As discussed above, the actuator 1355 operates when the difference between the internal pressure (p) (in this case, the pressure within the cavity 1218) and the external pressure (p_o) [i.e., Δp] exceeds a minimum threshold value. When the actuator 1355 operates, the sleeve 1335 moves to control the effective footprints 1314 of the collective flow orifices 1316 and, ultimately, the flowrate at which a portion (e.g., 1276-2, 1376-2) of the 1345 fluid exits the sub 1390. In this example, the resultant forces from Δp act axially on the distal wall 1372 of the sleeve 1335. The various characteristics of the actuator 1355 (specifically, the spring) in this case may be selected by a user so that the actuator 1355 operates in the manner desired. For example, the preload force imposed by the spring may be used to control the point at which Δp is sufficiently large to operate the actuator 1355 and move the sleeve 1335. The compression stiffness of the spring may be used to control the rate at which the sleeve 1335 moves with changes in Δp.

The ASRICV 1350 in this case is configured to operate autonomously based on the Δp that the actuator 1355 of the ASRICV 1350 experiences locally. As a result, by moving the sleeve 1335 in a controlled fashion, the actuator 1355 (and so the ASRICV 1350 in general) self-regulates fluid flow in response to changes in Δp. FIGS. 13B and 13D illustrate detailed views of the sleeve 1335 in its fully-open (Δx 1382=0) and maximally-closed (Δx 1382=max) positions, respectively, where Δx 1382 represents the position of the sleeve 1335 relative to the fully open position. In this case, there is no internal pressure port (as what was used in the example embodiments of FIGS. 6 through 7B and 10 through 11B) because the part (e.g., portion 1276-2) of the fluid 1345 flows directly into the sleeve 1335.

When the internal pressure (p_i) exceeds the pressure (p_o) at the external pressure port 1358, the differential pressure (Δp=p_i−p_o) acting on the distal wall 1372 of the sleeve 1355 imposes a net force directed downstream, which in turn applies a force against the spring of the actuator 1355. The characteristics and behaviors of the spring may be substantially the same as what is described for the example embodiments of FIGS. 6 through 7B. In order to limit the range of the motion of the sleeve 1335, the ASRICV 1350 may include one or more stops 1352. In this case, the ASRICV 1350 has one stop 1352 in the form of a protrusion that extends inward toward the cavity 1362 of the sleeve 1335 from the side wall 1339 of the chamber 1351 around some or all of the perimeter of the chamber 1351. The stop 1352 in this case is positioned slightly downstream of the start of the straightaway for the side pocket 1284.

The sleeve 1335 in this case includes the side wall 1354, the distal wall 1372, and the extension 1321 that extends away from the distal wall 1372. The length of the extension 1321 is designed in such a way that the distal end of the extension 1321 is approximately a distance Δx 1382 away from the distal wall 1374 of the chamber 1351 when the sleeve 1335 is in the open position. In this way, when the sleeve 1335 is in the maximally closed position, the distal end of the extension 1321 abuts against the distal wall 1374 of the chamber 1351, preventing the sleeve 1335 from moving further downstream.

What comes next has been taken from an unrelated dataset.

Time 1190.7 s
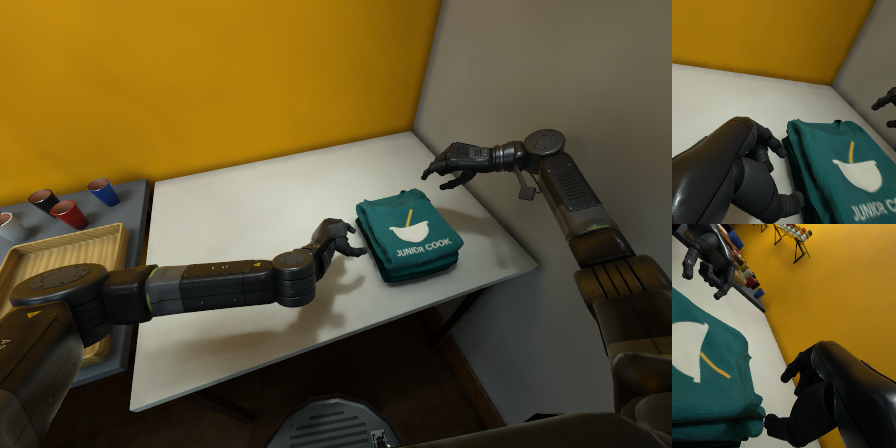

FIG. 14 shows part of yet another field system 1499 that can be used with the housing 1259 of FIGS. 12A and 12B according to certain example embodiments. Referring to the description of FIGS. 1 through 13D, the field system 1499 of FIG. 14 includes an ASRICV 1450 that can be inserted into the cavity 1218 of the side pocket 1284 of the housing 1259 of FIG. 12A. The ASRICV 1450 is substantially identical to the ASRICV 1350 of FIGS. 13A through 13D above, except that in this case there is only a single flow orifice 1468 having a footprint 1497 and that traverses the thickness of the side wall 1439 of the chamber 1451. Also, there is only a single flow orifice 1436 having a footprint 1467 and that traverses the thickness of the side wall 1454 of the sleeve 1435. Similarly, there is only a single effective footprint 1414 of a single collective flow orifice 1416.

The portion 1476-2 of the fluid (e.g., fluid 1345) flows through the collective flow orifice 1416, regardless of the position of the sleeve 1435. All other components (e.g., the actuator 1455, the extension 1421 of the sleeve 1435, the distal wall 1472 of the sleeve 1435, the side wall 1454 of the sleeve 1435, the cavity 1462 of the sleeve 1435, the cavity 1453 of the chamber 1451, the distal wall 1474 of the chamber 1451, the stop 1452, the internal side wall 1444, the external pressure port 1458, the space 1442 within the chamber 1451) of the ASRICV 1450 of FIG. 14 are substantially the same as the corresponding components of the ASRICV 1350 of FIGS. 13A through 13D.

FIG. 15 shows a sectional side view of an ASRICV 1550 that can be used with the housing of FIGS. 12A and 12B according to certain example embodiments. FIGS. 16A and 16B show part of still another field system 1699 that includes the ASRICV 1550 of FIG. 15 with the sleeve 1535 in the open position and the maximally closed position, respectively, according to certain example embodiments. Referring to the description of FIGS. 1 through 14, the field system 1699, including the ASRICV 1550, is substantially the same as the field system 1399 of FIGS. 13A through 13D, except that in this case the actuator 1555 is in the form of a gas that fills a channel 1533 at the distal end of the space 1542 within the chamber 1551. In this way, the actuator 1555 is or includes a bellows.

Specifically, pocket 1532 has a channel 1533 therein that is filled by the gas. The channel 1533 is sealed at the proximal end of the channel 1533 by the distal end of the extension 1521 of the sleeve 1535. Regardless of the position of the sleeve 1535, at least a portion of the distal end of the extension 1521 of the sleeve 1535 is positioned within the proximal end of the channel 1533. The behavior and characteristics of the gas of the actuator 1555 may be substantially similar to the behavior and characteristics of the gas of the actuator 1055 of FIGS. 10 through 11B above.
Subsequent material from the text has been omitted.